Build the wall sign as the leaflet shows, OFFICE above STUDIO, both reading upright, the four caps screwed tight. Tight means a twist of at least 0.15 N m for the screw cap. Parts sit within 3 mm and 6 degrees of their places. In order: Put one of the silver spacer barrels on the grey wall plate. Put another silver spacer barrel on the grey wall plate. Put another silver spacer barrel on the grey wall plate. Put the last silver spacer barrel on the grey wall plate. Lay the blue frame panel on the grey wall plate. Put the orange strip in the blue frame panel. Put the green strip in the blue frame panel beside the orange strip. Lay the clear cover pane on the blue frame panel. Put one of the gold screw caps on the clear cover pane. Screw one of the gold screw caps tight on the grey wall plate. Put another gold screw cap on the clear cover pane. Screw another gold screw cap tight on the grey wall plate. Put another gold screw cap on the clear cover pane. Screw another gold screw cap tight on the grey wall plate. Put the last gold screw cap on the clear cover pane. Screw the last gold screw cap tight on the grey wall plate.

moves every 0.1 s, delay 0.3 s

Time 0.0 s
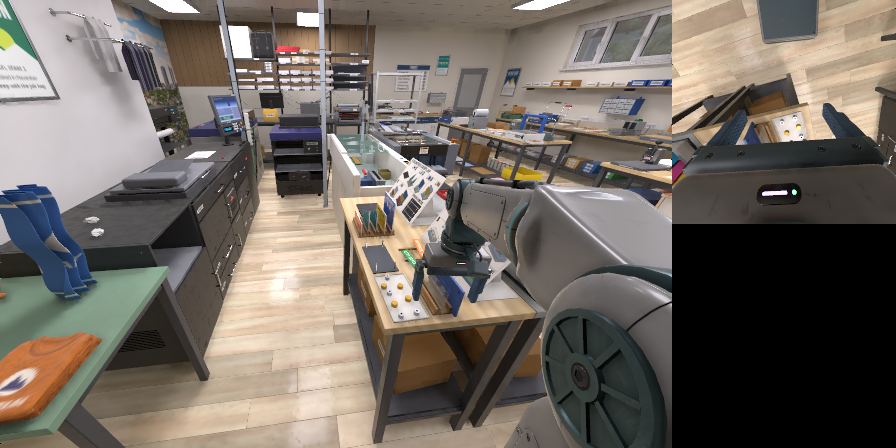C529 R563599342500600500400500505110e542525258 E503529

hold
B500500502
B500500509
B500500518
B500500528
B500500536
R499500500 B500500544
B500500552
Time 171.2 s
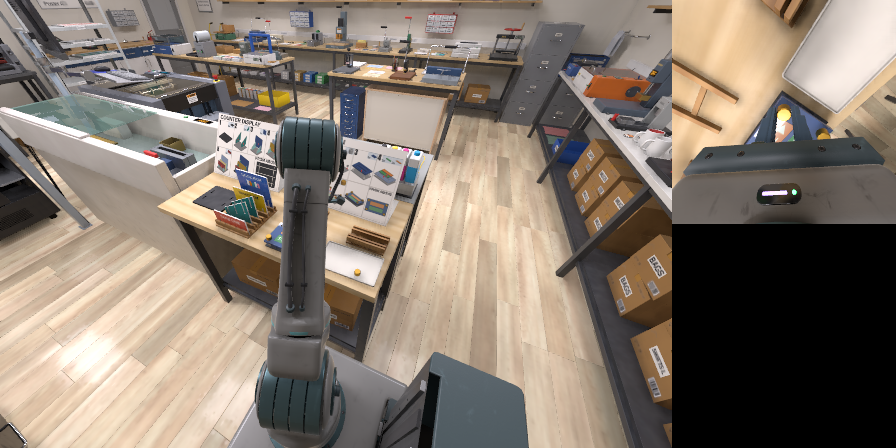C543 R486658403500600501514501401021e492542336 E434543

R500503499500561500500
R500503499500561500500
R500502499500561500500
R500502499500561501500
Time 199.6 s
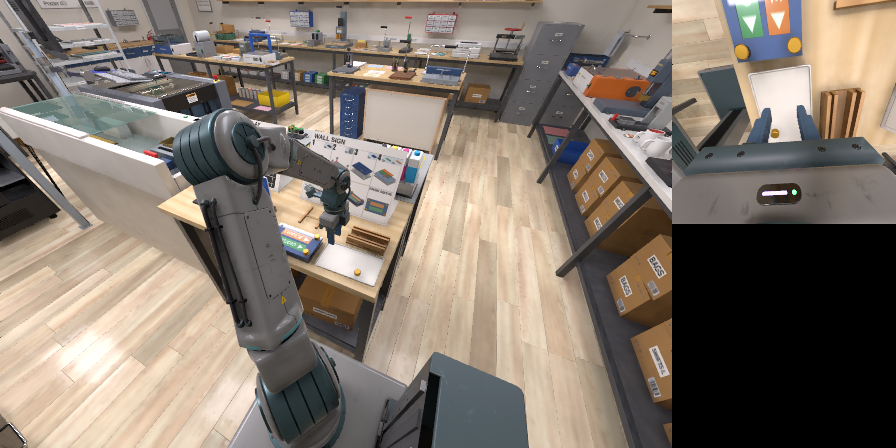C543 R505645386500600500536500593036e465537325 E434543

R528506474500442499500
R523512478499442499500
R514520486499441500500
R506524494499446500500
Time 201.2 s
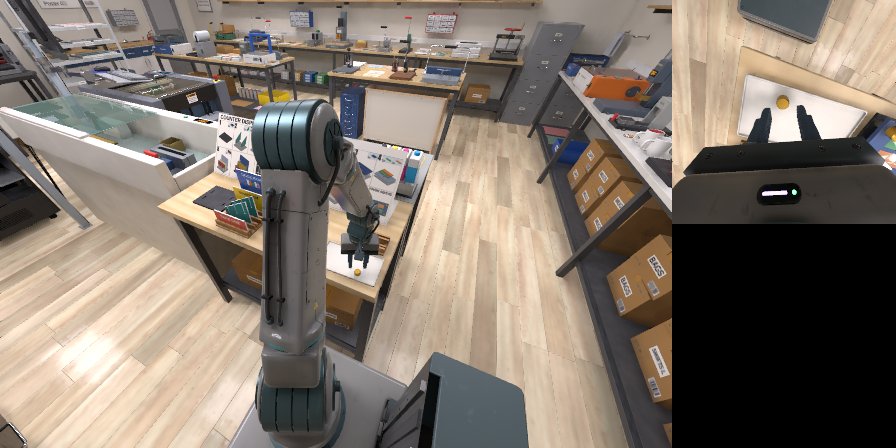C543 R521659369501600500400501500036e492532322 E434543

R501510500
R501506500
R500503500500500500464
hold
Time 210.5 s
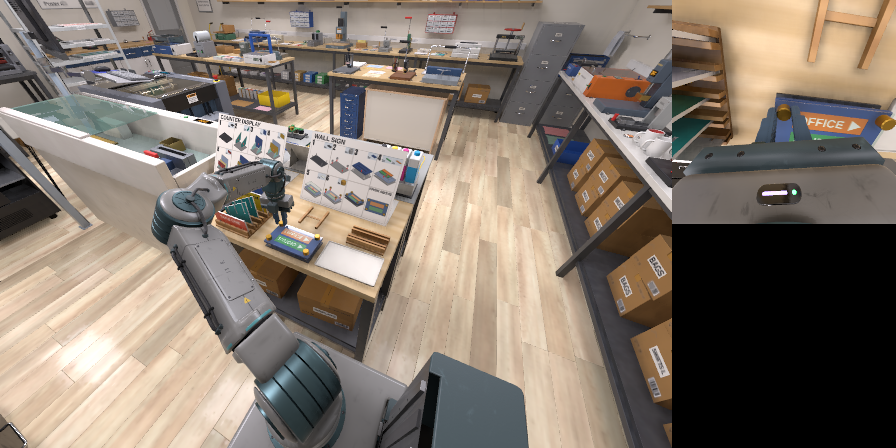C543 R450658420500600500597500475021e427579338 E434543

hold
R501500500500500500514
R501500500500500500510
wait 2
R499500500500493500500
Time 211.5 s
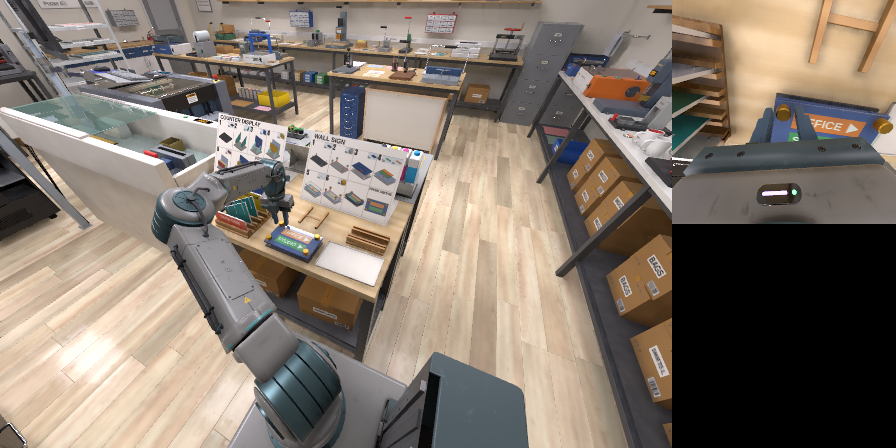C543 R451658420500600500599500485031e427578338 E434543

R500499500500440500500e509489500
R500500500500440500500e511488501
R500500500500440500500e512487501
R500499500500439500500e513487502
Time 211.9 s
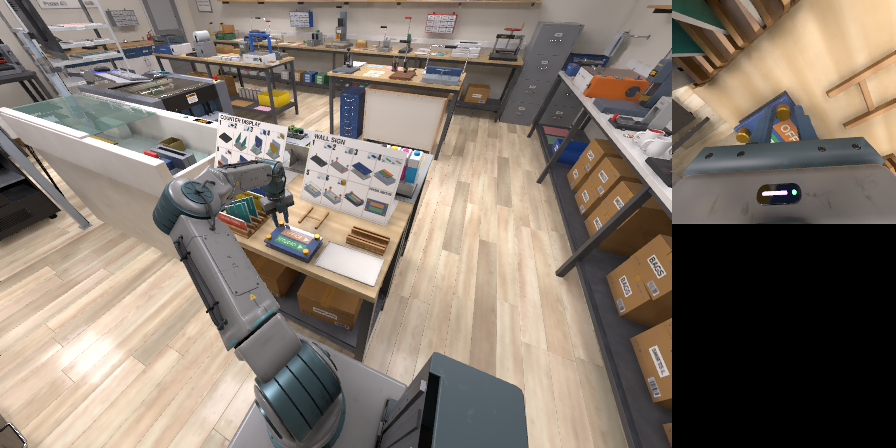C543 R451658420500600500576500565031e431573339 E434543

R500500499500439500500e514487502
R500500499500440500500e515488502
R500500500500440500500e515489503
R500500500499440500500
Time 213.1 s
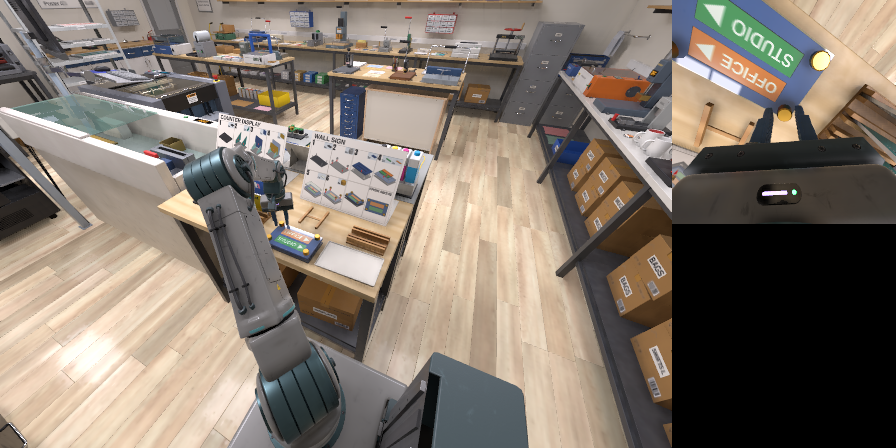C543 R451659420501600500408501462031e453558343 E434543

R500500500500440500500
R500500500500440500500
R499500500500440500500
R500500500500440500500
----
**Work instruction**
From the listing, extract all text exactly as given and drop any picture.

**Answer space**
Build the wall sign as the leaflet shows, OFFICE above STUDIO, both reading upright, the four caps screwed tight. Tight means a twist of at least 0.15 N m for the screw cap. Parts sit within 3 mm and 6 degrees of their places. In order: Put one of the silver spacer barrels on the grey wall plate. Put another silver spacer barrel on the grey wall plate. Put another silver spacer barrel on the grey wall plate. Put the last silver spacer barrel on the grey wall plate. Lay the blue frame panel on the grey wall plate. Put the orange strip in the blue frame panel. Put the green strip in the blue frame panel beside the orange strip. Lay the clear cover pane on the blue frame panel. Put one of the gold screw caps on the clear cover pane. Screw one of the gold screw caps tight on the grey wall plate. Put another gold screw cap on the clear cover pane. Screw another gold screw cap tight on the grey wall plate. Put another gold screw cap on the clear cover pane. Screw another gold screw cap tight on the grey wall plate. Put the last gold screw cap on the clear cover pane. Screw the last gold screw cap tight on the grey wall plate.

moves every 0.1 s, delay 0.3 s

Time 0.0 s
C529 R563599342500600500400500505110e542525258 E503529

hold
B500500502
B500500509
B500500518
B500500528
B500500536
R499500500 B500500544
B500500552
Time 171.2 s
C543 R486658403500600501514501401021e492542336 E434543

R500503499500561500500
R500503499500561500500
R500502499500561500500
R500502499500561501500
Time 199.6 s
C543 R505645386500600500536500593036e465537325 E434543

R528506474500442499500
R523512478499442499500
R514520486499441500500
R506524494499446500500
Time 201.2 s
C543 R521659369501600500400501500036e492532322 E434543

R501510500
R501506500
R500503500500500500464
hold
Time 210.5 s
C543 R450658420500600500597500475021e427579338 E434543

hold
R501500500500500500514
R501500500500500500510
wait 2
R499500500500493500500
Time 211.5 s
C543 R451658420500600500599500485031e427578338 E434543

R500499500500440500500e509489500
R500500500500440500500e511488501
R500500500500440500500e512487501
R500499500500439500500e513487502
Time 211.9 s
C543 R451658420500600500576500565031e431573339 E434543

R500500499500439500500e514487502
R500500499500440500500e515488502
R500500500500440500500e515489503
R500500500499440500500
Time 213.1 s
C543 R451659420501600500408501462031e453558343 E434543

R500500500500440500500
R500500500500440500500
R499500500500440500500
R500500500500440500500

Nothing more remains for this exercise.